The technology is also able to cluster alerts by risk levels: This increases the accuracy of detecting suspicious transactions as it allows analysts to prioritise the review of higher-risk alerts.
OCBC said, “In the proof of concept stage, the technology was used to analyse one year’s worth of OCBC Bank’s corporate banking transaction data. The findings showed that it was able to reduce the number of alerts that did not require further review, by 35 percent.
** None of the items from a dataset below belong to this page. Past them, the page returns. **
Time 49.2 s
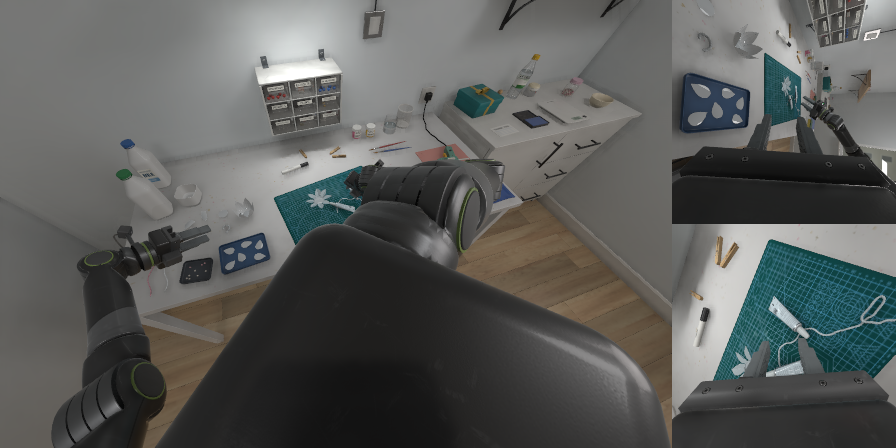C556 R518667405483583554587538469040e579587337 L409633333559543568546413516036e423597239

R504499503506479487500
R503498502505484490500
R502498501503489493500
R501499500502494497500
Through the categorisation of flagged transactions by their risk levels, the accuracy rate of identifying suspicious transactions increased by more than four times.”
Clearly the main plus points of using AI to help detect money laundering are speed, efficiency and the volumes it can cover.
Gayle Sheppard, vice president and general manager of Saffron AI Group at Intel the amount of data banks and insurers collect is growing at massive scale, doubling every two years.
“While the quantity of data is growing, so are the types and sources of data, which means today much of the data isn’t queried for insights because it’s simply not accessible with traditional tools at scale. Investigators and analysts will depend on transparent AI solutions to meet the ever-growing demands of consistency and efficiency from a business, regulatory and compliance perspective,” she said.
Loretta Yuen, OCBC Bank’s Head of Group Legal and Regulatory Compliance, says financial crimes are evolving in complexity and sophistication.
“This is why we strongly believe in embracing technology and tools that will increase our proficiency in transaction monitoring.”
Another finance data science solution provider Qantaverse says that mitigating financial crime risk is challenging, but managing the risk effectively and efficiently becomes easier through new AI applications and machine learning solutions that complement existing transaction monitoring systems (TMS) in use by financial institutions, advocating its use as part of a holistic and innovative financial crime mitigation approach.
An AI and machine learning solution would have quickly identified groups of suspicious transactions flowing from Guernsey to Singapore rather than relying on static rules-based TMS.
Additionally, a perpetual know-your-customer (KYC) solution could have been utilised with predictive analytics on the customers’ past, present, and future transactional activity. The perpetual KYC function would also incorporate instant adverse media/PEP checks rather than waiting for a yearly to five-year KYC update.
“By supplementing the traditional review of transactional and customer data, financial institutions can greatly enhance their reputational, operational, and legal risk exposure by deploying advanced data science and AI techniques that are available today,” Qantaverse says.